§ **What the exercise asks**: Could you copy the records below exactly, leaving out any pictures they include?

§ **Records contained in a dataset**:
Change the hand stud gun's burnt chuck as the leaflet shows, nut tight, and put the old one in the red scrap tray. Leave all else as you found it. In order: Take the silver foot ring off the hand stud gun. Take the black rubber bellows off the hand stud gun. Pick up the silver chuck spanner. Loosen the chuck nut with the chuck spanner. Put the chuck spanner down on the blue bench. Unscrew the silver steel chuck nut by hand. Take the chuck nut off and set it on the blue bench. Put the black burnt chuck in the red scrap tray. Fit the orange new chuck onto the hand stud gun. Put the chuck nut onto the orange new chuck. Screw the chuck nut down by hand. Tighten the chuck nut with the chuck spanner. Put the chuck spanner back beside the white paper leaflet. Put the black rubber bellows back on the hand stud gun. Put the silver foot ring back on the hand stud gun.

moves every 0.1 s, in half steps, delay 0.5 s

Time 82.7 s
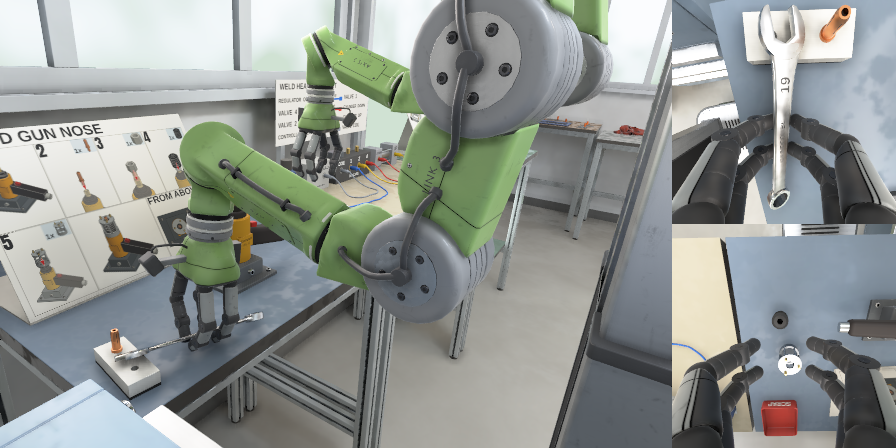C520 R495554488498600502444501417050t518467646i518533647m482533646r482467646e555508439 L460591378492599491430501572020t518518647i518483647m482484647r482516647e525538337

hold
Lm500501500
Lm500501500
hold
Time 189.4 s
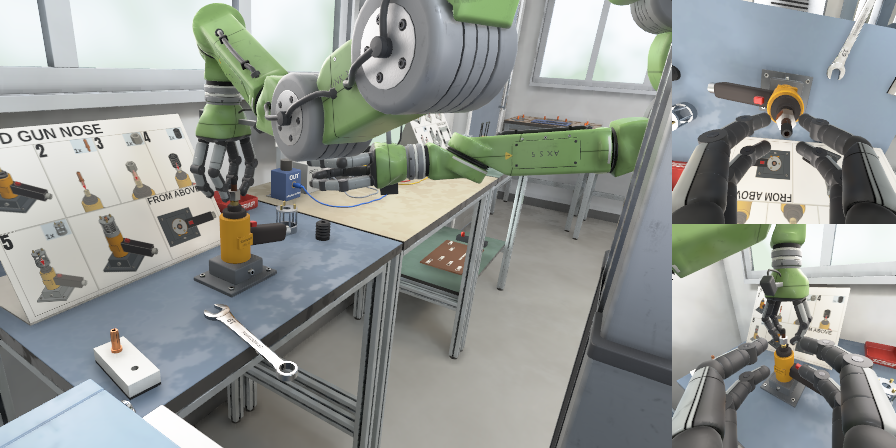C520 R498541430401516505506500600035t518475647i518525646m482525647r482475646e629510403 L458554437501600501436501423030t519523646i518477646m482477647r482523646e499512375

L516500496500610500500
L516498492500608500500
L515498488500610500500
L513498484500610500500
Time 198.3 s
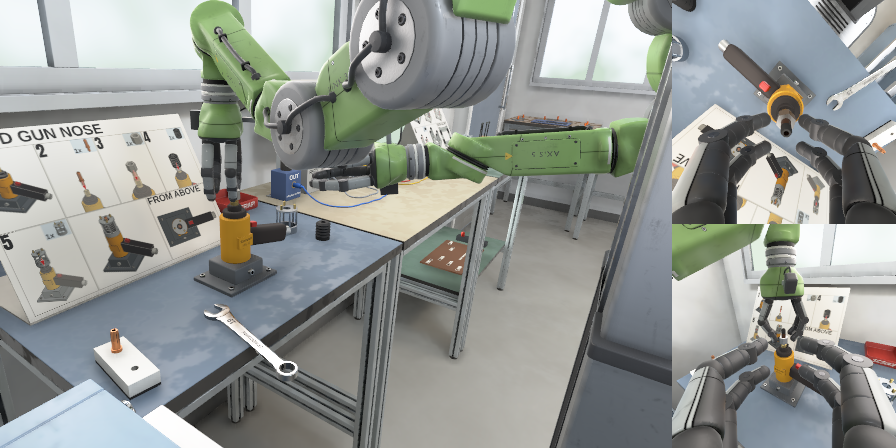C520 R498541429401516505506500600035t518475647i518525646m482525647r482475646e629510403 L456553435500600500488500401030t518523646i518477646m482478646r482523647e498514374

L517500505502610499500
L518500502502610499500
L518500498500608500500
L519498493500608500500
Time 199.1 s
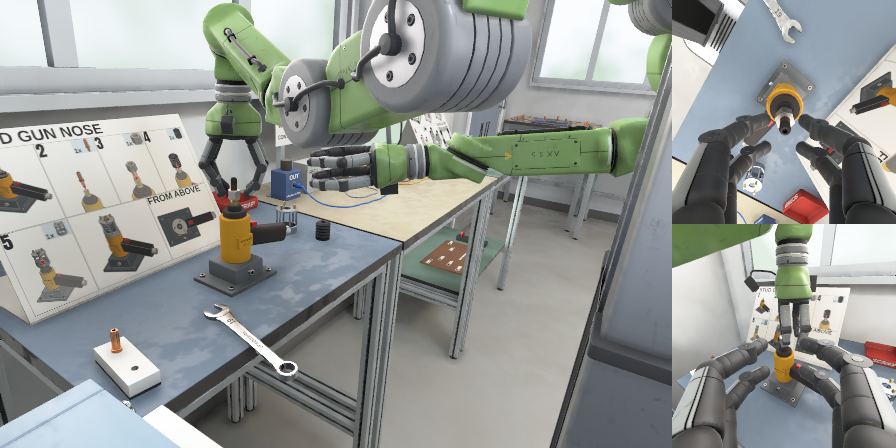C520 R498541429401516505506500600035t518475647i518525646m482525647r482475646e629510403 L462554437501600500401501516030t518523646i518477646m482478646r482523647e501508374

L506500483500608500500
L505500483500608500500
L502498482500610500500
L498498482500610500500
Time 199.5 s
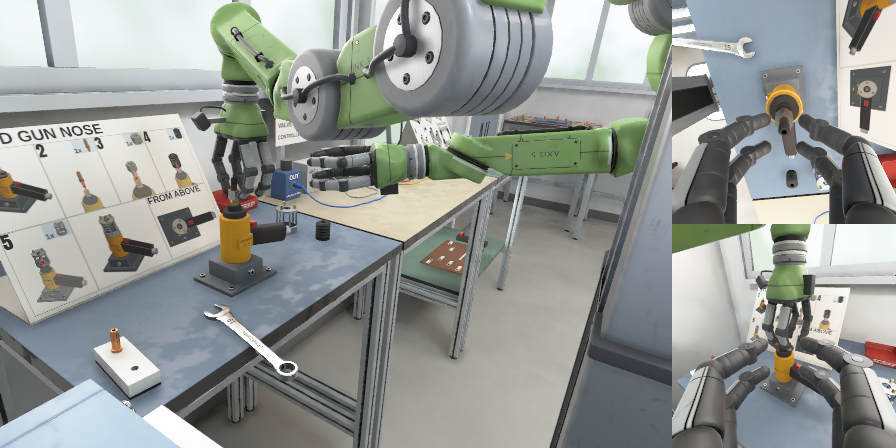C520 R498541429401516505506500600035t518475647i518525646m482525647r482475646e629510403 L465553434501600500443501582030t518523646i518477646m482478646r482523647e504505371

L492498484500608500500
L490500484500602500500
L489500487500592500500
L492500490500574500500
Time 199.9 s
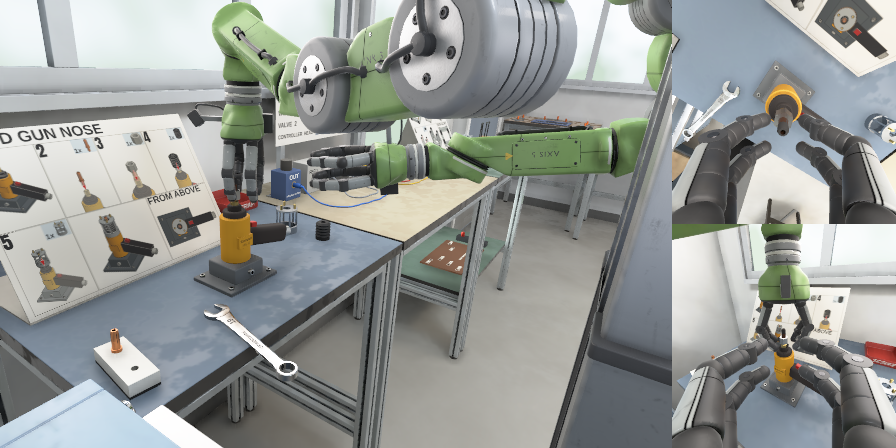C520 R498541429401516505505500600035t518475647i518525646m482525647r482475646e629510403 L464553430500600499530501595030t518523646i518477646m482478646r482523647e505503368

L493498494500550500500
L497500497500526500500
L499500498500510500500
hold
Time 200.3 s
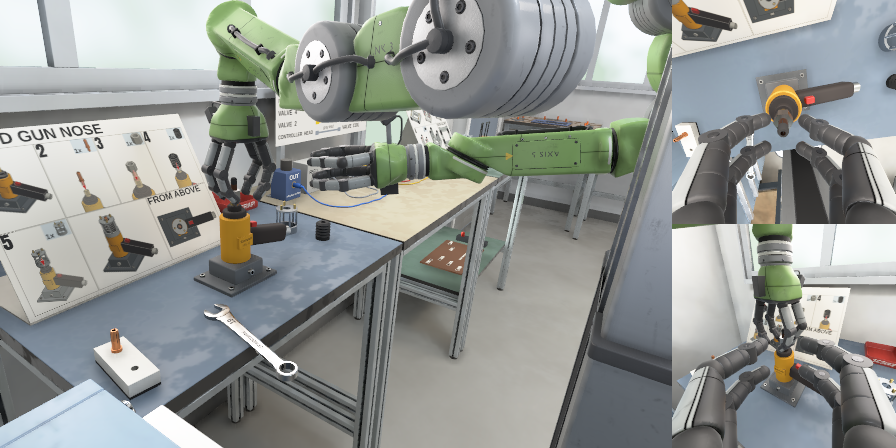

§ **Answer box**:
Change the hand stud gun's burnt chuck as the leaflet shows, nut tight, and put the old one in the red scrap tray. Leave all else as you found it. In order: Take the silver foot ring off the hand stud gun. Take the black rubber bellows off the hand stud gun. Pick up the silver chuck spanner. Loosen the chuck nut with the chuck spanner. Put the chuck spanner down on the blue bench. Unscrew the silver steel chuck nut by hand. Take the chuck nut off and set it on the blue bench. Put the black burnt chuck in the red scrap tray. Fit the orange new chuck onto the hand stud gun. Put the chuck nut onto the orange new chuck. Screw the chuck nut down by hand. Tighten the chuck nut with the chuck spanner. Put the chuck spanner back beside the white paper leaflet. Put the black rubber bellows back on the hand stud gun. Put the silver foot ring back on the hand stud gun.

moves every 0.1 s, in half steps, delay 0.5 s

Time 82.7 s
C520 R495554488498600502444501417050t518467646i518533647m482533646r482467646e555508439 L460591378492599491430501572020t518518647i518483647m482484647r482516647e525538337

hold
Lm500501500
Lm500501500
hold
Time 189.4 s
C520 R498541430401516505506500600035t518475647i518525646m482525647r482475646e629510403 L458554437501600501436501423030t519523646i518477646m482477647r482523646e499512375

L516500496500610500500
L516498492500608500500
L515498488500610500500
L513498484500610500500
Time 198.3 s
C520 R498541429401516505506500600035t518475647i518525646m482525647r482475646e629510403 L456553435500600500488500401030t518523646i518477646m482478646r482523647e498514374

L517500505502610499500
L518500502502610499500
L518500498500608500500
L519498493500608500500
Time 199.1 s
C520 R498541429401516505506500600035t518475647i518525646m482525647r482475646e629510403 L462554437501600500401501516030t518523646i518477646m482478646r482523647e501508374

L506500483500608500500
L505500483500608500500
L502498482500610500500
L498498482500610500500
Time 199.5 s
C520 R498541429401516505506500600035t518475647i518525646m482525647r482475646e629510403 L465553434501600500443501582030t518523646i518477646m482478646r482523647e504505371

L492498484500608500500
L490500484500602500500
L489500487500592500500
L492500490500574500500
Time 199.9 s
C520 R498541429401516505505500600035t518475647i518525646m482525647r482475646e629510403 L464553430500600499530501595030t518523646i518477646m482478646r482523647e505503368

L493498494500550500500
L497500497500526500500
L499500498500510500500
hold
Time 200.3 s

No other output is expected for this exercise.